Using gromacs 2022 to run N replicas on ONE gpu

GROMACS version: 2022.2 (CUDA, MPI)
GROMACS modification: No
CUDA driver: 11.70
CUDA runtime: 11.60

Hello Gromacs Forum,

I am new to gromacs but would like to run temperature replica exchange. I am also new to replica exchange, so I have selected gromacs as my engine of choice based on background research I have done.

I am reaching out because I saw a very detailed response to a similarly described problem at this link: [gmx-users] multi-replica runs with GPUs [fork of Re: Gromacs 2018 and GPU PME ]

The problem that was asked before was what should one do if they have less GPUs than replicas?

For a given research problem, I have 44 replicas that I would like to simulate. I have followed the previous suggestions in the link described above the following advice was given:

#single node 2 GPUs 4 replicas 1 rank each 2-way sharing 
mpirun -np 4 gmx mdrun -multi 4 -pme gpu -nb gpu -gputasks 0011
mpirun -np 4 gmx mdrun -multi 4 # equivalent with the above assuming 2 GPUs

It can be worth trying at least 2-4 sims per GPU (especially if there are enough replicas and individual run performance is less important). What you **need**​ to make sure for performance reasons is that you have at least 1 core per GPU (cores not a hardware thread).

Here is what I have attempted:
mpirun -np 1 gmx_mpi mdrun -v -deffnm md_0 -multidir md_* -replex 1250 -reseed -1 -pme gpu -nb gpu -gputasks 0

where in this case all of my tpr files are named md_0.tpr.

No matter what value I put for -np, I keep getting the error of “The number of ranks (1) is not a multiple of the number of simulations (44).”

However, when I make my number of ranks equivalent to a multiple of the number of simulations everything is fine. But that is not the point I hope to make here. Instead, I would like to run a number of simulations which is greater than my current resources.

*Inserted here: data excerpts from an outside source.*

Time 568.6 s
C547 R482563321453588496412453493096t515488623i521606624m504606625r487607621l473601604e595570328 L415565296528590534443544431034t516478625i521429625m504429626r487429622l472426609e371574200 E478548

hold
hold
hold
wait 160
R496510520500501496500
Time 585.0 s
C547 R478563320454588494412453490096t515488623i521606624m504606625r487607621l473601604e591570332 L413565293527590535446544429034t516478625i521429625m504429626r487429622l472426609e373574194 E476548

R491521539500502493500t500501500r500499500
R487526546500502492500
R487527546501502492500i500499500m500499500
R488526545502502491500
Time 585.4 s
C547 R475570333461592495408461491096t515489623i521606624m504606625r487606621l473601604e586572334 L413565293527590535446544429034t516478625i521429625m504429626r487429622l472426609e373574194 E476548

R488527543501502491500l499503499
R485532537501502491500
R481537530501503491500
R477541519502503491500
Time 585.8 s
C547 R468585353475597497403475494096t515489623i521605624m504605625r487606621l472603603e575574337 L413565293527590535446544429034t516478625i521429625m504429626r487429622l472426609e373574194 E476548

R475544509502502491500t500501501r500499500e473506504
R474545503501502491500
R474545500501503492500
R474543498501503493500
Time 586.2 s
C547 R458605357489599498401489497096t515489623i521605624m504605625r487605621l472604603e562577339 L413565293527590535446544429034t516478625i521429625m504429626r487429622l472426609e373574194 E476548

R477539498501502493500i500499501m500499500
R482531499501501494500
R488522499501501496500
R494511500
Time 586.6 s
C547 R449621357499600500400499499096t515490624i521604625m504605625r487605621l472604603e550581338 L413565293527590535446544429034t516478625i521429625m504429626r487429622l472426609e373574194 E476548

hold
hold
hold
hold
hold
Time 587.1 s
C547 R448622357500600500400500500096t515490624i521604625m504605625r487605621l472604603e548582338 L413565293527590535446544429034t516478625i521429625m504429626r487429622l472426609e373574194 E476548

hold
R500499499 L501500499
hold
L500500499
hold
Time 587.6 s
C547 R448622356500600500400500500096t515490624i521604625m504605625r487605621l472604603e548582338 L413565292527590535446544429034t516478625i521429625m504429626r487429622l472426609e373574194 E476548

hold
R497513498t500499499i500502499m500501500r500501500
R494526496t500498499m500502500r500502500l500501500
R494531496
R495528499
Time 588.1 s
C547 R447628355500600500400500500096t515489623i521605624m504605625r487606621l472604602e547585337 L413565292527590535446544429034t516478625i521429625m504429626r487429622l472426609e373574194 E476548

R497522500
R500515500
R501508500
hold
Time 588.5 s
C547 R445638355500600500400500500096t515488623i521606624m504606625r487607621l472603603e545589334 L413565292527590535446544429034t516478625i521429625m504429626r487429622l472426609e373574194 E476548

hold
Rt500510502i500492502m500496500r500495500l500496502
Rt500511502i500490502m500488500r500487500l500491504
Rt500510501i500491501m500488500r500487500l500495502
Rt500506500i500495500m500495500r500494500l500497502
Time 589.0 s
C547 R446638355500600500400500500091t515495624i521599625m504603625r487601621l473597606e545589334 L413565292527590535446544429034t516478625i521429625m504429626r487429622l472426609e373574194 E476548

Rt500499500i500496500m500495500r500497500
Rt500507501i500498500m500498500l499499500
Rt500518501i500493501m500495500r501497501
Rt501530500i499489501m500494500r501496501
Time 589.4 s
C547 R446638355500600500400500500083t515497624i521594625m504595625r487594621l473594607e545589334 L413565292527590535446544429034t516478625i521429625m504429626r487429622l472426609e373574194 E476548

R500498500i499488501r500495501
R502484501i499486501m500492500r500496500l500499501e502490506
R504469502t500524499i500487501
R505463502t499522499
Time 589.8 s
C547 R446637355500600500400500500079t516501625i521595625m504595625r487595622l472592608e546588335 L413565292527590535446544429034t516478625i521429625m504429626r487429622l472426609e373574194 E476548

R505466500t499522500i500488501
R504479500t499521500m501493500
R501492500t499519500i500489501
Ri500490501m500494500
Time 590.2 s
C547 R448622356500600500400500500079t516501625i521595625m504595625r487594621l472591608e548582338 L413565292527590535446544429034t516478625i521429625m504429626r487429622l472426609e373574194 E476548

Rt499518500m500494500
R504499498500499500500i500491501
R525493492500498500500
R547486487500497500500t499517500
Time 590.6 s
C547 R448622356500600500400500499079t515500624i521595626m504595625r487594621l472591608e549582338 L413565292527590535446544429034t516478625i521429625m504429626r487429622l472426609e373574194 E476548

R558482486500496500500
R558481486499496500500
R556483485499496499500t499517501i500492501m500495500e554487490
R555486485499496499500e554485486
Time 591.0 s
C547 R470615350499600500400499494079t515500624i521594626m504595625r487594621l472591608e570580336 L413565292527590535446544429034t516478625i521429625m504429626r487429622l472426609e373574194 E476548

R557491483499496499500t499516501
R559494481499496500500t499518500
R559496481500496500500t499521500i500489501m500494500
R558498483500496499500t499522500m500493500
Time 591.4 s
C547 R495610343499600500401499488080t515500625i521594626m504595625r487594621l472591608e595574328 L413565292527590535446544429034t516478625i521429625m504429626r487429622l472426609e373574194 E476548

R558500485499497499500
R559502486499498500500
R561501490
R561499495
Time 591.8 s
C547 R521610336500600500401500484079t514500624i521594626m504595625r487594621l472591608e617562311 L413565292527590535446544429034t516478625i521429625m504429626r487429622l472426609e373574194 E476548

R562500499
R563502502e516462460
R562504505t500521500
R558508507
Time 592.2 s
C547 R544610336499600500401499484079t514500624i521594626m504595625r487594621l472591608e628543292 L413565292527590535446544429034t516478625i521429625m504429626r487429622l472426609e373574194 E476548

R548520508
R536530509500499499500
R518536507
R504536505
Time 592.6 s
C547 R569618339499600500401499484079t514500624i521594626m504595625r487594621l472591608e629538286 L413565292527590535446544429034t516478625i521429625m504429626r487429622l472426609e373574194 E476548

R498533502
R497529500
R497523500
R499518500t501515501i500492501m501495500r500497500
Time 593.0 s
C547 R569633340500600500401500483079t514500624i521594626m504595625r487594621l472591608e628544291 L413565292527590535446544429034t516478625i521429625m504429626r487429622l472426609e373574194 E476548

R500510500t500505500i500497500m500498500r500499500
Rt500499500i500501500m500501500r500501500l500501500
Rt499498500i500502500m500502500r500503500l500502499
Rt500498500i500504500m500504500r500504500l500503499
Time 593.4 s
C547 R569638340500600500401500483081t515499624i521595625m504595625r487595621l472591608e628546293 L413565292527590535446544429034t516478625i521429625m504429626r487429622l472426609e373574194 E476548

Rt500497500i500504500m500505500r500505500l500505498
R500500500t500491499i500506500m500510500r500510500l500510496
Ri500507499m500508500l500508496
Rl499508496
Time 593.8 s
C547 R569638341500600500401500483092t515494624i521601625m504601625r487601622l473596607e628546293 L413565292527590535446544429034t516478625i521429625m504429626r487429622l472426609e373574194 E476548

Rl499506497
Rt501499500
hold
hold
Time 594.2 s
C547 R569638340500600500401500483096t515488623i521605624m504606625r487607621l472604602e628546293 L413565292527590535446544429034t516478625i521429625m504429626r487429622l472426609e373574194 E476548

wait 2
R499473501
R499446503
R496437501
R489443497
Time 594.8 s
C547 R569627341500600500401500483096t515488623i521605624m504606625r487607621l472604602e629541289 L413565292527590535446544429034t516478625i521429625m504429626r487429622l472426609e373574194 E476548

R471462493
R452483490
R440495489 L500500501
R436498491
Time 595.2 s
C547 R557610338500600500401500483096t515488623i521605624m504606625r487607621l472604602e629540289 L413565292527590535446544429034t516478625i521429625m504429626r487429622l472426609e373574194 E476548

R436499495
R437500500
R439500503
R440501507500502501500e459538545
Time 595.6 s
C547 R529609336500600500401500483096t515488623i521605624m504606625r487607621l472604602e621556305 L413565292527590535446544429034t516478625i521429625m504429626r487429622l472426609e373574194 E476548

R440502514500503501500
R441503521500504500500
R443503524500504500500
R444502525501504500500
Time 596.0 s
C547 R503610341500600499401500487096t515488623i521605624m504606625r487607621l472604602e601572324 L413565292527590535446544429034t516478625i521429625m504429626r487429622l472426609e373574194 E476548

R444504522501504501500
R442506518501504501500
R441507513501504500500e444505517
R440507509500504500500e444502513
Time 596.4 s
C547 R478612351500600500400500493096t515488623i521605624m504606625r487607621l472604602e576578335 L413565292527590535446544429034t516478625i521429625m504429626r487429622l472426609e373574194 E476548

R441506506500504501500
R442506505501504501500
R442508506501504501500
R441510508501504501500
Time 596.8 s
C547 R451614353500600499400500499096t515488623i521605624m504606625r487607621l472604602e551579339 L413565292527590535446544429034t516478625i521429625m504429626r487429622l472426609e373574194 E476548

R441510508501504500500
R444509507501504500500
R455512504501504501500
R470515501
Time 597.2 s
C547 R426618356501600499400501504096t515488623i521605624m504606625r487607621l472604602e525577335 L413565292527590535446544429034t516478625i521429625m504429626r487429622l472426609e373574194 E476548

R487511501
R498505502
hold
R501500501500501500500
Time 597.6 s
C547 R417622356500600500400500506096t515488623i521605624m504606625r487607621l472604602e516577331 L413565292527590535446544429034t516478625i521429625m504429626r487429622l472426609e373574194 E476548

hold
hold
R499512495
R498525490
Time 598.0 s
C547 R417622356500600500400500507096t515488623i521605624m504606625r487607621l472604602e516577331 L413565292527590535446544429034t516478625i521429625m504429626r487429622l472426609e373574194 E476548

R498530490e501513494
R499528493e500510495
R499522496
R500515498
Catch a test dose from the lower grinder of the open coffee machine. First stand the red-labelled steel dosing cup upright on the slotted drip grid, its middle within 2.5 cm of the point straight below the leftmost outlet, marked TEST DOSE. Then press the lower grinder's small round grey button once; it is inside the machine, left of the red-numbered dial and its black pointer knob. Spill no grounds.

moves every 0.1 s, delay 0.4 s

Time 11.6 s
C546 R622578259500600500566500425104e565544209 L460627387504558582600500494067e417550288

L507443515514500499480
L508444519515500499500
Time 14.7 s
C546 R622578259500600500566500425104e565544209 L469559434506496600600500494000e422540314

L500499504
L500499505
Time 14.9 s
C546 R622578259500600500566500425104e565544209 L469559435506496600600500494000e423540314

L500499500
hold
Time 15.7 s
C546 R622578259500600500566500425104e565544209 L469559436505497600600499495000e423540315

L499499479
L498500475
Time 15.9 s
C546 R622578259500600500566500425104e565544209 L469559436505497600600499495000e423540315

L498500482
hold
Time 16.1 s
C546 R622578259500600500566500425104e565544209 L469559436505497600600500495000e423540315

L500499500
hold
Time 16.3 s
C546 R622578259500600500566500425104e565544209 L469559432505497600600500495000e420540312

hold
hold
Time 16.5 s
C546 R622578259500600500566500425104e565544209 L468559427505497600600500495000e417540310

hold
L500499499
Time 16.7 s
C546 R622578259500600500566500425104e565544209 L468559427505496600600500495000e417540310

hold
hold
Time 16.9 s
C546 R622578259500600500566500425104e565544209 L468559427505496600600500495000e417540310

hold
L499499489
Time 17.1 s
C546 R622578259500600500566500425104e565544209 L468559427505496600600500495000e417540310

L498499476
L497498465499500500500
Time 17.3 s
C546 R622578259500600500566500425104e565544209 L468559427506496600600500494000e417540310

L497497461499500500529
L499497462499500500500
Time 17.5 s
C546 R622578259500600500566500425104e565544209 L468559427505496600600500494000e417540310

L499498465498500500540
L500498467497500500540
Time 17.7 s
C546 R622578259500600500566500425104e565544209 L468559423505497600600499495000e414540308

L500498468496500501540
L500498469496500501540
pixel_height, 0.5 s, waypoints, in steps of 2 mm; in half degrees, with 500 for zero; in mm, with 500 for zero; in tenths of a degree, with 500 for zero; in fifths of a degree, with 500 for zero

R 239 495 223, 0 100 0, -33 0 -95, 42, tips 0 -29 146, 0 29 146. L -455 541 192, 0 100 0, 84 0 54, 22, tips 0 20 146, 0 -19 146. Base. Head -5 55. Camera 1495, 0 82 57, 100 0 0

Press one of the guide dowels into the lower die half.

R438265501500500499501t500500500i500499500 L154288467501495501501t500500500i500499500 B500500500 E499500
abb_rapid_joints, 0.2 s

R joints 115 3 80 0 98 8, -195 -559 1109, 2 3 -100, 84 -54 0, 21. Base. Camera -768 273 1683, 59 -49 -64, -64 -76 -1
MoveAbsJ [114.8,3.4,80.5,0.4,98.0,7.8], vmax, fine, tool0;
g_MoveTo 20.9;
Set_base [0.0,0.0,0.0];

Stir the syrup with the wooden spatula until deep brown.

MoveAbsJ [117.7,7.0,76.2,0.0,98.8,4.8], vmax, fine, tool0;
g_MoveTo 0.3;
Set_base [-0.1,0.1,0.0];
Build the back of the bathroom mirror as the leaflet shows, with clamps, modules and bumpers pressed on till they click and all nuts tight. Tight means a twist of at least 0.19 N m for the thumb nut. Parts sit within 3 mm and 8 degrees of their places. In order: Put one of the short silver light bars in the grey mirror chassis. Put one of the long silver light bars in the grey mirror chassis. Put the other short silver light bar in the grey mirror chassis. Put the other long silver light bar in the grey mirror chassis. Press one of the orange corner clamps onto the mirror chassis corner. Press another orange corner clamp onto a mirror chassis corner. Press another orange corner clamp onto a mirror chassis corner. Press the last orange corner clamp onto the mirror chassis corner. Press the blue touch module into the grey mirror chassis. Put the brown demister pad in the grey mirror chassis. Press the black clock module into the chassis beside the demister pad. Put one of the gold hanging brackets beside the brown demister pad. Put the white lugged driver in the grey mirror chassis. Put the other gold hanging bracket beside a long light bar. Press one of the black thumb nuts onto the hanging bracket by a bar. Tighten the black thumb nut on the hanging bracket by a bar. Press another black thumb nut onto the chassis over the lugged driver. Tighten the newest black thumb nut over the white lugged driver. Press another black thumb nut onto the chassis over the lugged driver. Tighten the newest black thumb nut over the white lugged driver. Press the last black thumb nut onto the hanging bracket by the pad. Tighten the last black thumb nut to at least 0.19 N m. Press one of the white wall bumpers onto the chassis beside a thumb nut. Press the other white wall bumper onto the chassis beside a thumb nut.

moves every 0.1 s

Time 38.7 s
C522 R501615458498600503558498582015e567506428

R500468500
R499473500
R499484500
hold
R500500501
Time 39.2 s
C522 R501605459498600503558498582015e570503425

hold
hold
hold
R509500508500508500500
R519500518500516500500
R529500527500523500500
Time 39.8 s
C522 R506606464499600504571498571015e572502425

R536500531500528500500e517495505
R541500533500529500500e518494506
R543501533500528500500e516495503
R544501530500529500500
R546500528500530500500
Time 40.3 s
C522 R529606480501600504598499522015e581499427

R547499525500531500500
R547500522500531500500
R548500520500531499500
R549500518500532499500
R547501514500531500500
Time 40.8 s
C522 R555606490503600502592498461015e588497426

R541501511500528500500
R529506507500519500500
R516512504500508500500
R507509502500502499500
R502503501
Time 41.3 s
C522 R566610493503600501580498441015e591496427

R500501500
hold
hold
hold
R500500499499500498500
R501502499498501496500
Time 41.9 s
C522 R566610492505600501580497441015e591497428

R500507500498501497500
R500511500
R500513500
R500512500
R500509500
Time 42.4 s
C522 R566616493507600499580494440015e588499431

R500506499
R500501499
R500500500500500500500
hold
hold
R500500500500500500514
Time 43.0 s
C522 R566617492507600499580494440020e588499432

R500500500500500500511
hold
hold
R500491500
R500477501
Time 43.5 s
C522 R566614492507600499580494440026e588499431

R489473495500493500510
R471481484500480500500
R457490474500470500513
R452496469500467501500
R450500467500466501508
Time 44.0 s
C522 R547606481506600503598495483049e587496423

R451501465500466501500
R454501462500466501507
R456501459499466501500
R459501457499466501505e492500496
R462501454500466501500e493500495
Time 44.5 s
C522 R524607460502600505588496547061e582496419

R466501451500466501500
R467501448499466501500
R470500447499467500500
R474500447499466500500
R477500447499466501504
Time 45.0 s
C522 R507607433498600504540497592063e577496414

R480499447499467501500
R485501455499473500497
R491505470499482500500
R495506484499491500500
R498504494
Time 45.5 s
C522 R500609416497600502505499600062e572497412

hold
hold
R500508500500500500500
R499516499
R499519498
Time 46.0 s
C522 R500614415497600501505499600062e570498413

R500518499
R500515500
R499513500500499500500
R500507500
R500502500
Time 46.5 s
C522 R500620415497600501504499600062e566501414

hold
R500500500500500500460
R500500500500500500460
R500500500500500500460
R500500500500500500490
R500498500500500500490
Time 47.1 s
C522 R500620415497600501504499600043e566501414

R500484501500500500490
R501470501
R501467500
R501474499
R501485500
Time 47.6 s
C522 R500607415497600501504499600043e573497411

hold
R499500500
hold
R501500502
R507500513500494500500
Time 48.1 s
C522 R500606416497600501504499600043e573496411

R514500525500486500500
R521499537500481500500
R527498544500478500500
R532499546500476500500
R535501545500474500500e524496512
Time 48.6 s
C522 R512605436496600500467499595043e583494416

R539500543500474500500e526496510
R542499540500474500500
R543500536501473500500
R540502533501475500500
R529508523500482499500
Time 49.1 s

I know that my efficiency would not be the best if I ran 44 different simulations simultaneously on a single GPU. But is there any way to make something like this possible where the number of replicas I have is greater than my available computing resources? Whether I could run 44 different replicas on a single GPU or if I could run the 44 replicas across a number of processors that is not a multiple of 44 simulations would be extremely helpful.

Sincerely,
Austin Weigle
University of Illinois